La banconota da 500 e le monete da 1 e 2 centesimi sono gli estremi della valuta europea che da 12 anni maneggiamo ogni giorno, ma sono accomunate dalla scarsa praticità di utilizzo. Difficilmente al supermercato si paga con 500 euro né tantomeno si perde tempo a contare le monetine per pagare un importo di 67 centesimi piuttosto che di 42, dandone alla cassiera 70 o 50 ed aggiungendo così altri spiccioli nel portamonete.

Nel 2012 il Parlamento Europeo e l'Ecofin hanno formulato una richiesta riguardo la circolazione delle monetine con lo scopo di alleggerire le uscite dei paesi che hanno aderito all'Euro. Mentre a farsi carico dei costi delle banconote è la Banca Centrale Europea, sono i governi nazionali a sostenere i costi di conio e trasporto delle monete, superiori al valore delle monete stesse e del metallo utilizzato per produrle.

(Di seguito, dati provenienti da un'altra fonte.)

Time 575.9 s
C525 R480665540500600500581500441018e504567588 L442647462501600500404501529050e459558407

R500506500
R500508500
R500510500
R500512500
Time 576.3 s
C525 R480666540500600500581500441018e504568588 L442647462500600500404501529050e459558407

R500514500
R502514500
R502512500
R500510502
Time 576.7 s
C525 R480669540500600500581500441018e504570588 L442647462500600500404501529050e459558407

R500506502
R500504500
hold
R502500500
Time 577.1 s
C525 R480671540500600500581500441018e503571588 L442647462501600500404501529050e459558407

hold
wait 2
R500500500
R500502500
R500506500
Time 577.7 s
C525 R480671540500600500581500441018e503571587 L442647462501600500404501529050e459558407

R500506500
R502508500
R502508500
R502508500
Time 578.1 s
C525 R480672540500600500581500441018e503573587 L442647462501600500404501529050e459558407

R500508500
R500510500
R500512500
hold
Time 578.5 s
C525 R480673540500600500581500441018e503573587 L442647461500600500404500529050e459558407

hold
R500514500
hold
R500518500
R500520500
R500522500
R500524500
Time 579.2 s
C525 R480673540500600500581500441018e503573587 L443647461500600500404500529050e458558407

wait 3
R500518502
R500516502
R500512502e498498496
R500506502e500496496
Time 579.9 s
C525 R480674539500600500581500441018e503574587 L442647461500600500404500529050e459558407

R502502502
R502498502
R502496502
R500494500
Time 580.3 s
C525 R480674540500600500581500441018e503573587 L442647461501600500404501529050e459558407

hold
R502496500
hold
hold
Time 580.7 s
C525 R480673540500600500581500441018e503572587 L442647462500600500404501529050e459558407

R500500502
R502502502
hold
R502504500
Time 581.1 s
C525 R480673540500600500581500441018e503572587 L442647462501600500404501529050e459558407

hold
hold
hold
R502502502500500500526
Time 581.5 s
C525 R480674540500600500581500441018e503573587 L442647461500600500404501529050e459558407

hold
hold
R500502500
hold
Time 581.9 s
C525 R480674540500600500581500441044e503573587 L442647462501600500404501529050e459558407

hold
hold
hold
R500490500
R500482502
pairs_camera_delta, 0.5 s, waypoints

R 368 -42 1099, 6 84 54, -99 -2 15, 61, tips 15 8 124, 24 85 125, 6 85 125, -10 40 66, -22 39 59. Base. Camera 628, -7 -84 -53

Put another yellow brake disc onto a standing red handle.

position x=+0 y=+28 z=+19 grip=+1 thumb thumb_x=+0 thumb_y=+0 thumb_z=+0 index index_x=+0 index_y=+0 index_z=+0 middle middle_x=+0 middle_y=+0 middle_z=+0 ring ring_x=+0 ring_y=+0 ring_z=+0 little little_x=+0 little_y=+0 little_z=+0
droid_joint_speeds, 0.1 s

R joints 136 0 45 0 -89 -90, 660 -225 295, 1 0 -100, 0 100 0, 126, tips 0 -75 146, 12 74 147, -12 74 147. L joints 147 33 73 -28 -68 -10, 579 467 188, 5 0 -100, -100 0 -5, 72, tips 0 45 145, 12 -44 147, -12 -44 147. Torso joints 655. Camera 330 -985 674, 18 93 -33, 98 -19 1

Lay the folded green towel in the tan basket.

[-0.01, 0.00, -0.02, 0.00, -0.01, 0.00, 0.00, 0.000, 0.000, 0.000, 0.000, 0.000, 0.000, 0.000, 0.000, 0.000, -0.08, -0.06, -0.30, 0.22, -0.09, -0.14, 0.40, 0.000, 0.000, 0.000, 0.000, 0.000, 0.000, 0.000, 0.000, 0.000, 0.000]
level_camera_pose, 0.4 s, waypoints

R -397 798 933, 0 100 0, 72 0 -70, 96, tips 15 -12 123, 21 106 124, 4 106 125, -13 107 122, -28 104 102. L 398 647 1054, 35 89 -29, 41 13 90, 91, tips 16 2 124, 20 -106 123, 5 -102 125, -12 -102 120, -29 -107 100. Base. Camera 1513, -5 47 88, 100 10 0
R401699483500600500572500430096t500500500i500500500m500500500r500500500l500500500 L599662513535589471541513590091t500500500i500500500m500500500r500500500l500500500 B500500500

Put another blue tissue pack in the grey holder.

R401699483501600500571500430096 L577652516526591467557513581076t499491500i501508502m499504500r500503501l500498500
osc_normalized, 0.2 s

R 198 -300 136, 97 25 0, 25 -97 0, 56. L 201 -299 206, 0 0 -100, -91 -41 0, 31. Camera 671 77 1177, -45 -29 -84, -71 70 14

Un calcolo di tali spese è possibile farlo in maniera approssimativa poiché il prezzo dei metalli cambia quotidianamente, ma con certezza si può dire che l'inflazione ha aumentato il peso di ogni singolo fattore collegato alla produzione dei centesimi di piccolo taglio. La Commissione Europea nel prendere la decisione ha voluto dare importanza all'opinione della popolazione incaricando Eurobarometro di coinvolgere la gente comune attraverso un sondaggio che ha dato parere positivo riguardo il cambiamento.

Si prospettano quindi quattro possibili alternative: La prima è lo "Status quo", che lascerebbe la situazione invariata mentre adottando l'"Issuance at reduced cost" si utilizzerà un metallo più economico per continuare ad utilizzare i centesimi. La terza possibilità è quella definita "Quick withdrawal" e prevederebbe che tutte le monetine da 0,01 e 0,02 euro vengano tolte dalla circolazione con il conseguente aggiustamento dei prezzi all'unità 0 o 5 nella parte decimale, al pari della quarta alternativa detta "Fading out" ma in questo caso gli 1 e 2 centesimi sarebbero usati per arrivare al totale di 5 o 10 e resterebbero in circolazione solo quelle già coniate senza aggiungerne altre.